The profitability ratios of any firm indicates the ability of the company to generate profits against
factors such as revenue, operating cost, shareholder’s equity and assets of the balance sheet. The
packages limited gross profit margin in 2017 and 2018 was 21% and 20%. This indicates that
the firm needs to cut down the cost of goods sold and needs to be more efficient in managing the
cost of sales, so that more funds are available to cover the operating, tax and interest expenses of
the company. In 2019 the gross profit margin further declined to 16%. With regards to the
operating profit margin, in 2017 and 2018 the packages limited percentage was 41.34% and
39.99%. This highlights that firm operating expenses is under control or the firm is efficiently
handling their operating expenses, however, in 2019 the percentage declined to 16.64%,
indicating a huge increase in the operating expenses of the company. Net profit margin of the
firm indicated how much net income is generated with regards to the total revenue after cutting
down the total expenses. In 2017 the net profit margin of the packages limited is 14.41%, these
percentages declined in 2018 by 12.72%, indicating the less profit generating with respect to the
revenue. This may be due to increase in operating expenses, interest expenses or tax expenses. In
2019 the percentage further declined to 8.55%. This declined in net profit margin can also be
lined to the decline in the gross profit margin and operating profit margin in 2019 with respect to
previous year. It indicated that the firm expenses are increasing each year which is eventually
effecting the total net profit. ROA is another ratio to measure the profitability of the firm against
the assets used by the company to generate revenue. This measures indicate how efficiently a
firm is using its assets. Overall ROA of the packages is considered to be healthy or good as it is
greater than 1. In 2017 the ROA was 3.92, his ratio increased in 2018 by 4.07, however, in 2019
the ratio again declined to 3.67. Despite that the ratio in 2019 was lowest as compared to 2017
and 2018 but overall the company is efficiently using its assets to generate revenue.
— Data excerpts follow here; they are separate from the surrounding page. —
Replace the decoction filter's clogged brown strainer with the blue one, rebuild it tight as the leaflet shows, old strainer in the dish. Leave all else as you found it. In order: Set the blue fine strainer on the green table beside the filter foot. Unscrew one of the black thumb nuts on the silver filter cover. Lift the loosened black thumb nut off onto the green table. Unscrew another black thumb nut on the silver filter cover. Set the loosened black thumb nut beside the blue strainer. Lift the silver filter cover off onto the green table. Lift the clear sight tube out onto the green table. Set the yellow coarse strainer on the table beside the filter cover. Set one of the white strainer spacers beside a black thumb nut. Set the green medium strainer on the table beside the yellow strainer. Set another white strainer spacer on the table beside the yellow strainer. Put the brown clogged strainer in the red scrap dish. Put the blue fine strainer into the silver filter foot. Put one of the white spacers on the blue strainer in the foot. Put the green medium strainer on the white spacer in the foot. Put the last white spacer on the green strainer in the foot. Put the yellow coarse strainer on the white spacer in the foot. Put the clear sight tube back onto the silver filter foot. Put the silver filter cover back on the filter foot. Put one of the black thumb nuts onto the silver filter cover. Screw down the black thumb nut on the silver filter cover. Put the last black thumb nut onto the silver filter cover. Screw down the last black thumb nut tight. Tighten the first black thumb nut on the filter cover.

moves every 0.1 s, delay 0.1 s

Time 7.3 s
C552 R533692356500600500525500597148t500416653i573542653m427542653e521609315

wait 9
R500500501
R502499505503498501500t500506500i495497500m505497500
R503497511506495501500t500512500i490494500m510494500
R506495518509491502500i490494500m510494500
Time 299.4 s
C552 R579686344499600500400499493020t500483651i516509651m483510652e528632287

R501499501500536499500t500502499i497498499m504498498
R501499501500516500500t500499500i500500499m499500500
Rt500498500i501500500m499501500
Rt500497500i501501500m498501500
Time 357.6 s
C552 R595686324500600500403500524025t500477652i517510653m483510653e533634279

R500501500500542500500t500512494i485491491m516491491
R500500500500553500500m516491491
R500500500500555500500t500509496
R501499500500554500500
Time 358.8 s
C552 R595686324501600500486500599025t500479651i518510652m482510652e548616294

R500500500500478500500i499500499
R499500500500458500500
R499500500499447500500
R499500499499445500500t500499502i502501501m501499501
ROE is a
measures usually used by the shareholders in order to determine how efficiently a firm is using
shareholders’ investment in order to generate profits. Overall ROE of the packages limited is in
good shape, however, as compared to 2017 and 2018, in 2019 the ROE greatly declined to 4.85
from 9.47.

Hence, the liquidity ratio of the Packages limited is in good shape as well as the financing ratios
and activity ratios. However, the profitability ratios indicate decline in the net income or profits
of the company.


In conclusion, Packages is a very significant company. Though its performance has deteriorated
in the past significantly and it has witnessed a loss, but they managed to come out of those crises
and Packages still remains a viable investment. Its problems lie in the decreasing the
profitability ratios indicate decline in the net income or profits of the company.It should focus
on improving these to sustain profits. As for the net profits, we can expect financing costs not to
increase drastically again as the company has entered into a cross currency and interest rate swap
on its loan from the International Finance Corporation (IFC). The company aims to retain its
market leadership through its enhanced productivity and cost efficiency


 Packages limited needs to reduce their inventory turnover days.
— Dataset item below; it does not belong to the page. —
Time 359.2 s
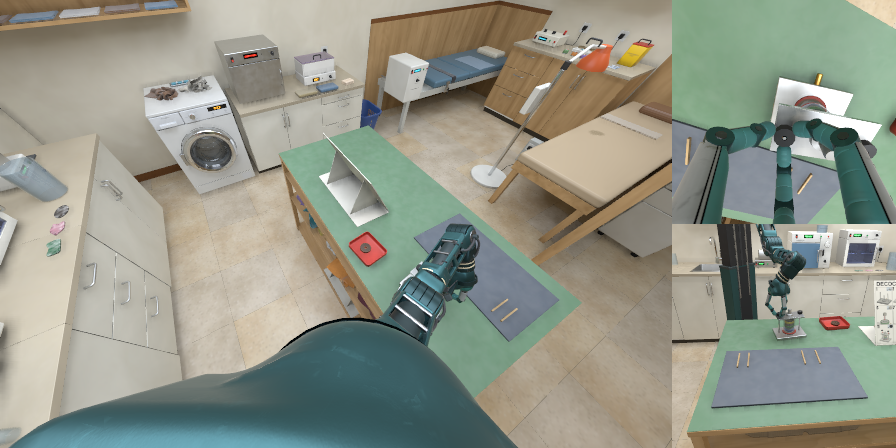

 Through stock control they should streamline the business and improve their cashflow
because lessor the inventory lessor cash will be kept tied.
 Packages Limited should shift to just in time management system in order to improve their
profitability and inventory turnover.

 They need to cut down their inprofiable services and goods and in order to do that they need
to use BCG Matrix to determine which profitable and which are not.

 They should expand to new market and new customers to increase profitablity.
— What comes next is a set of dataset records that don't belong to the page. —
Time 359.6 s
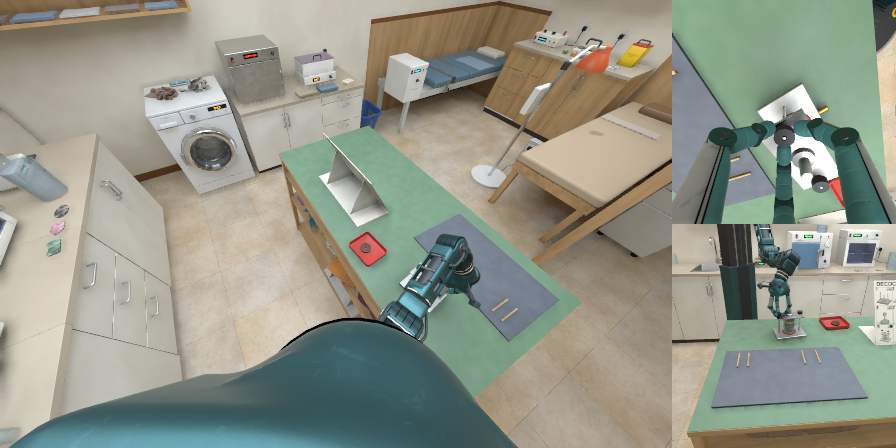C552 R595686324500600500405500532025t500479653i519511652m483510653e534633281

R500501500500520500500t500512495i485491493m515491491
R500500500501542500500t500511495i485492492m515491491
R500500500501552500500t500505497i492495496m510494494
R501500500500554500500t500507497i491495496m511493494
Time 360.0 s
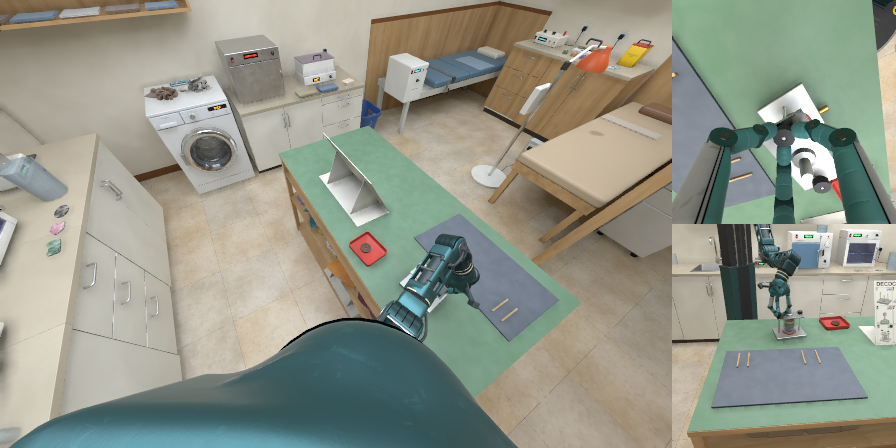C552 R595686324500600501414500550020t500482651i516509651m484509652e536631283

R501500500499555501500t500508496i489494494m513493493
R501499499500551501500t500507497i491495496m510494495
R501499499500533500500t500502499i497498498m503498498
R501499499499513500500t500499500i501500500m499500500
 They need to revise their pricing strategyand use Price Elasticity and demand to determine
whether to reduce the prices or to slightly increase them.

 They should reduce their business overall direct cost. In order to do that they need to bargain
with their suppliers and negotiate the prices because low cost raw material will reduce their
direct cost and they should alsoo cutt of the unnecessary purchases.